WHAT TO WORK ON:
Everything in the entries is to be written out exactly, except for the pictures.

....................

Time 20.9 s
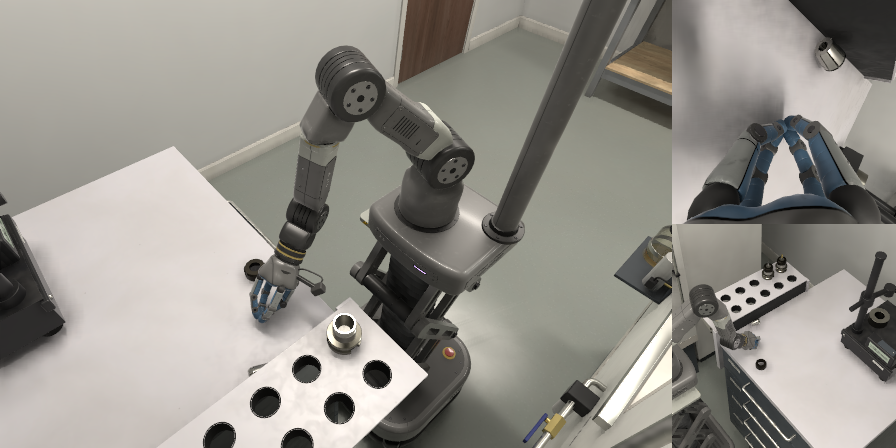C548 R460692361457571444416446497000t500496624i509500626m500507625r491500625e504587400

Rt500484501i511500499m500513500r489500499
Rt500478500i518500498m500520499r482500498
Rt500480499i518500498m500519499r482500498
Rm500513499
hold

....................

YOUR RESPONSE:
Time 20.9 s
C548 R460692361457571444416446497000t500496624i509500626m500507625r491500625e504587400

Rt500484501i511500499m500513500r489500499
Rt500478500i518500498m500520499r482500498
Rt500480499i518500498m500519499r482500498
Rm500513499
hold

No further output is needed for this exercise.